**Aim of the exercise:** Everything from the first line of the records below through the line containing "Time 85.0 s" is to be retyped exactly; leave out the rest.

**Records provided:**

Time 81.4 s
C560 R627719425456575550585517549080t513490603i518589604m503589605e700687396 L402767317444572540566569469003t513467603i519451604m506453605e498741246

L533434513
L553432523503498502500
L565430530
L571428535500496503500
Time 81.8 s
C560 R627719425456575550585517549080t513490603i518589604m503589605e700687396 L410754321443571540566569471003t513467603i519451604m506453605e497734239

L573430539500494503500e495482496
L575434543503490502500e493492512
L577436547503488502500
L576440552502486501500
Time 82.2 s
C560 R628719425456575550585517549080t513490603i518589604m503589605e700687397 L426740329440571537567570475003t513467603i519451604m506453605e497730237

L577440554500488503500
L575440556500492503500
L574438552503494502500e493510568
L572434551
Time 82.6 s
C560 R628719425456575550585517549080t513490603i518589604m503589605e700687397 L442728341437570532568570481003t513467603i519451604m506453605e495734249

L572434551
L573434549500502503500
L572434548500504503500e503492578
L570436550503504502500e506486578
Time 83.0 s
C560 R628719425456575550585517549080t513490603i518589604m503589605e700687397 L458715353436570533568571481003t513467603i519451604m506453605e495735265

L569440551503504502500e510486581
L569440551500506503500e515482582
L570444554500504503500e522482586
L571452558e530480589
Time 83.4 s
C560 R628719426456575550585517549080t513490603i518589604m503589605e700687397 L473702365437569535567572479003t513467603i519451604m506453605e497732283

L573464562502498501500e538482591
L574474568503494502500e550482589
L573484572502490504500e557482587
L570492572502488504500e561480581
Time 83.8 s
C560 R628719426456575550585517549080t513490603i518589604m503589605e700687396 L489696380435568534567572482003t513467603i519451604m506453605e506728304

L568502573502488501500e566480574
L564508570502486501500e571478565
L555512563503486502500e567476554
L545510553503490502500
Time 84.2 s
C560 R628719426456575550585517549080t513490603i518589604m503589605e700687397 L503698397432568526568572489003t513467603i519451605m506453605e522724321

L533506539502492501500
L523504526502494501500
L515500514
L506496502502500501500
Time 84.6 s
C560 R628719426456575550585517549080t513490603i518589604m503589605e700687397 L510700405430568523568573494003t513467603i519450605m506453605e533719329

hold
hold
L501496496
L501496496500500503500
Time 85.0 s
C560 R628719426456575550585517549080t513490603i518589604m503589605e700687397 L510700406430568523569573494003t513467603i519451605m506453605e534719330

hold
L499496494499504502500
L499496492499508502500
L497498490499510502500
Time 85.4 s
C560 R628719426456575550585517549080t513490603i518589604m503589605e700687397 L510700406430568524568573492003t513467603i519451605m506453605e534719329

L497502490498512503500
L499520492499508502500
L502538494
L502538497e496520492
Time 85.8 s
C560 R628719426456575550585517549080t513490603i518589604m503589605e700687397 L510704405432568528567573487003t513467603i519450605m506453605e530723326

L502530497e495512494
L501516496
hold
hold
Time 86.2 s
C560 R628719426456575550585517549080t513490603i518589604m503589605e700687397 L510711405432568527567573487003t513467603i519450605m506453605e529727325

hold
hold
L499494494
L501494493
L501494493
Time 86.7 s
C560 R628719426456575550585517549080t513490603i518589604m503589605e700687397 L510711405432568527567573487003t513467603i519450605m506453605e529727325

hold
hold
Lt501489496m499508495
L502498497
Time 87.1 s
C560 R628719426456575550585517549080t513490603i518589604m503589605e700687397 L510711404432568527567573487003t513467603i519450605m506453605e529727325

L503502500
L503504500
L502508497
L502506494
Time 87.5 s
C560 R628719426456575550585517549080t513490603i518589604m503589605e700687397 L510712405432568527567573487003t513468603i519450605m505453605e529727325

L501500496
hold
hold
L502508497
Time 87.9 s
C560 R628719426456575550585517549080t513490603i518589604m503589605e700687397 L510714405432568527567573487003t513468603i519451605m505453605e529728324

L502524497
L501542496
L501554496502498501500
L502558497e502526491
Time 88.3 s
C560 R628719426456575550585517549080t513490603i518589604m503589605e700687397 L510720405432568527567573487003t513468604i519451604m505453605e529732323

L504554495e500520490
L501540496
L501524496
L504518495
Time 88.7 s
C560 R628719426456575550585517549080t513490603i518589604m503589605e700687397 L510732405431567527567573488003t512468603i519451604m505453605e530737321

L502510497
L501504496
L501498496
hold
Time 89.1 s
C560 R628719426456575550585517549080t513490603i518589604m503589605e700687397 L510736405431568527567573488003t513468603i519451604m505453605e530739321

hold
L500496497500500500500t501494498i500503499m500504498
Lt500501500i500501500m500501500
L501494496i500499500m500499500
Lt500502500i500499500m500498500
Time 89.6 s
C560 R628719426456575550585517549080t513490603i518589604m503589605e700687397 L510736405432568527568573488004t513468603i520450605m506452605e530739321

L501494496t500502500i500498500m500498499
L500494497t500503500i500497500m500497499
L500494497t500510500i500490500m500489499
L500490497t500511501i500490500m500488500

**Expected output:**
Time 81.4 s
C560 R627719425456575550585517549080t513490603i518589604m503589605e700687396 L402767317444572540566569469003t513467603i519451604m506453605e498741246

L533434513
L553432523503498502500
L565430530
L571428535500496503500
Time 81.8 s
C560 R627719425456575550585517549080t513490603i518589604m503589605e700687396 L410754321443571540566569471003t513467603i519451604m506453605e497734239

L573430539500494503500e495482496
L575434543503490502500e493492512
L577436547503488502500
L576440552502486501500
Time 82.2 s
C560 R628719425456575550585517549080t513490603i518589604m503589605e700687397 L426740329440571537567570475003t513467603i519451604m506453605e497730237

L577440554500488503500
L575440556500492503500
L574438552503494502500e493510568
L572434551
Time 82.6 s
C560 R628719425456575550585517549080t513490603i518589604m503589605e700687397 L442728341437570532568570481003t513467603i519451604m506453605e495734249

L572434551
L573434549500502503500
L572434548500504503500e503492578
L570436550503504502500e506486578
Time 83.0 s
C560 R628719425456575550585517549080t513490603i518589604m503589605e700687397 L458715353436570533568571481003t513467603i519451604m506453605e495735265

L569440551503504502500e510486581
L569440551500506503500e515482582
L570444554500504503500e522482586
L571452558e530480589
Time 83.4 s
C560 R628719426456575550585517549080t513490603i518589604m503589605e700687397 L473702365437569535567572479003t513467603i519451604m506453605e497732283

L573464562502498501500e538482591
L574474568503494502500e550482589
L573484572502490504500e557482587
L570492572502488504500e561480581
Time 83.8 s
C560 R628719426456575550585517549080t513490603i518589604m503589605e700687396 L489696380435568534567572482003t513467603i519451604m506453605e506728304

L568502573502488501500e566480574
L564508570502486501500e571478565
L555512563503486502500e567476554
L545510553503490502500
Time 84.2 s
C560 R628719426456575550585517549080t513490603i518589604m503589605e700687397 L503698397432568526568572489003t513467603i519451605m506453605e522724321

L533506539502492501500
L523504526502494501500
L515500514
L506496502502500501500
Time 84.6 s
C560 R628719426456575550585517549080t513490603i518589604m503589605e700687397 L510700405430568523568573494003t513467603i519450605m506453605e533719329

hold
hold
L501496496
L501496496500500503500
Time 85.0 s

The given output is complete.